Friday, November 26, 2010

Sylvia

Sylvia Plath,
I went in for Ariel
(which I had owned at one point,
from the Strand, a four dollar copy
same as The Wasteland which I’d
bought around the same time).
The copy in stock was hardcover, glossy,
but there next to it were your collected works,
1956-1963,
poems you’d written right up until that final cold February
just days before my birthday that you stuck your head in the oven.

You were thirty.
You had two children.
Your husband left you for another woman
because you couldn’t fix yourself
and when she couldn’t fix herself
he didn’t leave but she went out
in a similar manner,
no doubt inspired by the precedent you’d set.

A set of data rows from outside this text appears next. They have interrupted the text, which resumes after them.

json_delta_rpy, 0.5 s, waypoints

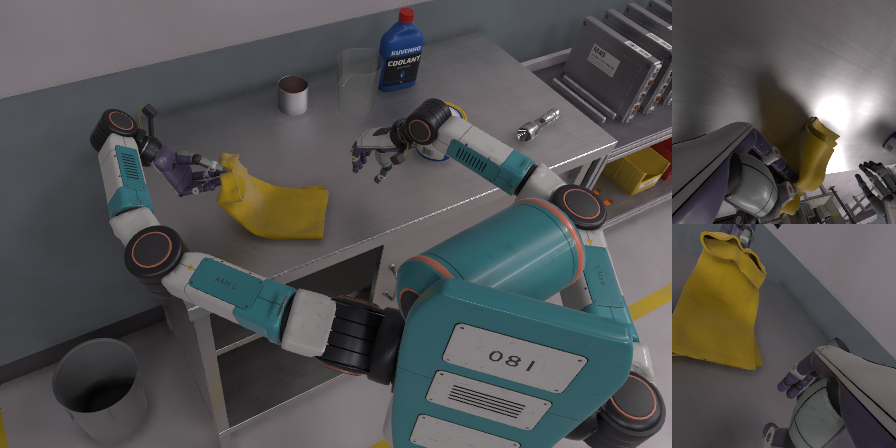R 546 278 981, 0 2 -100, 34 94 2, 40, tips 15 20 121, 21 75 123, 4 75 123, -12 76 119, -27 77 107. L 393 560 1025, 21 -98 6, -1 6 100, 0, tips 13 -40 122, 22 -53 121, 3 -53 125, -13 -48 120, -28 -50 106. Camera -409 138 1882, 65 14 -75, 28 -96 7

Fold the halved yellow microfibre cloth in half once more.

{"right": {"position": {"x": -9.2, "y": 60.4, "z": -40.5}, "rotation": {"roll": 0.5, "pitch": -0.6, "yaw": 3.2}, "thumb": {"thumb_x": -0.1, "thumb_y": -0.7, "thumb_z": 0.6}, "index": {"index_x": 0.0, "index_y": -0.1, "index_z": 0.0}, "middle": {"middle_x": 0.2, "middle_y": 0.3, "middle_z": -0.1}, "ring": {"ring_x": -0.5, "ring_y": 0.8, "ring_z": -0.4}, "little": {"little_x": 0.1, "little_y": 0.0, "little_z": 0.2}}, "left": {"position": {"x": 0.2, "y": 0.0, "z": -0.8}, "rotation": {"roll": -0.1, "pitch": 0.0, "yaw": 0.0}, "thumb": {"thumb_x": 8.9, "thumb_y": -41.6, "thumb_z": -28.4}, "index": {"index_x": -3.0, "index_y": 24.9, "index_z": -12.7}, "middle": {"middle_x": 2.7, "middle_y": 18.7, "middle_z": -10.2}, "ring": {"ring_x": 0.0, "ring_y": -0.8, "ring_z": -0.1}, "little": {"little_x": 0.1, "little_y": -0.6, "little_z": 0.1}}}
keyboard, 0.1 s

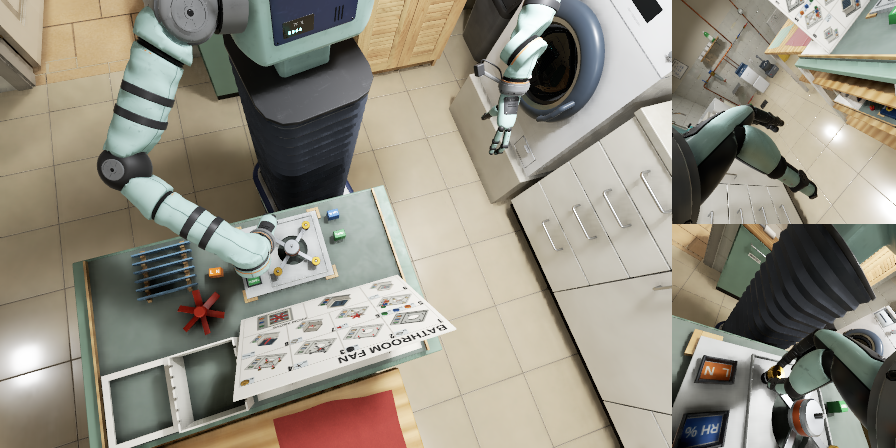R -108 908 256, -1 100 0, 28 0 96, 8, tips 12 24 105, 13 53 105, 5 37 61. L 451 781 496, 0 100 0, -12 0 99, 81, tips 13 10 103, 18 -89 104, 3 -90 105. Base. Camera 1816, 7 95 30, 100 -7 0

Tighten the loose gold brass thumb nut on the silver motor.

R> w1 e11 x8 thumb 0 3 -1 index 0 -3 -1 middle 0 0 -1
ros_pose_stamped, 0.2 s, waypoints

I try to calculate how may poems you wrote
between twenty six and thirty one
and how many I’ve written up to now
and how they’d stack up
and wonder about my failure of imagination
desperate for images less literal,
trying to build a mythology to stand the test of time,
the classroom analysis,
worthy of footnotes.

I wonder at the backhanded compliments I’ve received over the years:
from Devon, “Chris could cook circles around you,
but he’s unreliable. I need someone I can count on.”

Ted Hughes said Sylvia never scrapped a poem once written.
She approached her writing with an artisan dedication--
if she couldn’t make a table, she’d settle for a chair,
an ottoman, an end table. Sylvia Plath?

What does that leave me?
Poems like whittled spoons for stirring beans over camp fires?
Bent brass door handles fitted over the steel drum body of a bullet smoker?
Glued together mugs full of pencils and wooden beads,
an old triumph badge and bent safety pins?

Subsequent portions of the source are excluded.